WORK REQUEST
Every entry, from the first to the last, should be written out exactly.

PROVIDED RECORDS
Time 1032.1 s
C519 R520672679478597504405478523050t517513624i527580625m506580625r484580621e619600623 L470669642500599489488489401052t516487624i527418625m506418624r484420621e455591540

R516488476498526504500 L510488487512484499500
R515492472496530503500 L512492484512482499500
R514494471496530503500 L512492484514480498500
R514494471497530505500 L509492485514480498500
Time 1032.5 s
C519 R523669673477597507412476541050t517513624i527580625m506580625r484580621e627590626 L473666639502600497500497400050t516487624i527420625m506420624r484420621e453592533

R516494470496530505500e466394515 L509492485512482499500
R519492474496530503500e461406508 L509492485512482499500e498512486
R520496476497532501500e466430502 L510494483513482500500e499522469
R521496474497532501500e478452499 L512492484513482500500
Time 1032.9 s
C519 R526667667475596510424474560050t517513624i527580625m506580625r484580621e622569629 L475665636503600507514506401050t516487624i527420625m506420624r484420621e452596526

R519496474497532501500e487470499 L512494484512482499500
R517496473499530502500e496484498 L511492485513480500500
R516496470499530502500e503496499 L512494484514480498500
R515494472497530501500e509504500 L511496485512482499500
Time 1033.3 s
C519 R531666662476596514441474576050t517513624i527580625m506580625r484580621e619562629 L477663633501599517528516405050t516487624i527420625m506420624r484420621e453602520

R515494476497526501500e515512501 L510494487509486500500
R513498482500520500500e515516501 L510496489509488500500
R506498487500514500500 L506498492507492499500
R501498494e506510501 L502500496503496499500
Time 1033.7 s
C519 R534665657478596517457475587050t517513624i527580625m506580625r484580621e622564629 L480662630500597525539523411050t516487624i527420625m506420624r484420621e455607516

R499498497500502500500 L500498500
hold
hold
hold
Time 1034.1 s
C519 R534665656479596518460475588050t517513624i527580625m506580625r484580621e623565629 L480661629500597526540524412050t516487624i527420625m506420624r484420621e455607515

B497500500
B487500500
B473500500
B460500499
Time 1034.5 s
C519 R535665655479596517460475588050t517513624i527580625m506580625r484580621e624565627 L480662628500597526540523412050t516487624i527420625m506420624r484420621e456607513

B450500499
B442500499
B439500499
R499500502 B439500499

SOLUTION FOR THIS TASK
Time 1032.1 s
C519 R520672679478597504405478523050t517513624i527580625m506580625r484580621e619600623 L470669642500599489488489401052t516487624i527418625m506418624r484420621e455591540

R516488476498526504500 L510488487512484499500
R515492472496530503500 L512492484512482499500
R514494471496530503500 L512492484514480498500
R514494471497530505500 L509492485514480498500
Time 1032.5 s
C519 R523669673477597507412476541050t517513624i527580625m506580625r484580621e627590626 L473666639502600497500497400050t516487624i527420625m506420624r484420621e453592533

R516494470496530505500e466394515 L509492485512482499500
R519492474496530503500e461406508 L509492485512482499500e498512486
R520496476497532501500e466430502 L510494483513482500500e499522469
R521496474497532501500e478452499 L512492484513482500500
Time 1032.9 s
C519 R526667667475596510424474560050t517513624i527580625m506580625r484580621e622569629 L475665636503600507514506401050t516487624i527420625m506420624r484420621e452596526

R519496474497532501500e487470499 L512494484512482499500
R517496473499530502500e496484498 L511492485513480500500
R516496470499530502500e503496499 L512494484514480498500
R515494472497530501500e509504500 L511496485512482499500
Time 1033.3 s
C519 R531666662476596514441474576050t517513624i527580625m506580625r484580621e619562629 L477663633501599517528516405050t516487624i527420625m506420624r484420621e453602520

R515494476497526501500e515512501 L510494487509486500500
R513498482500520500500e515516501 L510496489509488500500
R506498487500514500500 L506498492507492499500
R501498494e506510501 L502500496503496499500
Time 1033.7 s
C519 R534665657478596517457475587050t517513624i527580625m506580625r484580621e622564629 L480662630500597525539523411050t516487624i527420625m506420624r484420621e455607516

R499498497500502500500 L500498500
hold
hold
hold
Time 1034.1 s
C519 R534665656479596518460475588050t517513624i527580625m506580625r484580621e623565629 L480661629500597526540524412050t516487624i527420625m506420624r484420621e455607515

B497500500
B487500500
B473500500
B460500499
Time 1034.5 s
C519 R535665655479596517460475588050t517513624i527580625m506580625r484580621e624565627 L480662628500597526540523412050t516487624i527420625m506420624r484420621e456607513

B450500499
B442500499
B439500499
R499500502 B439500499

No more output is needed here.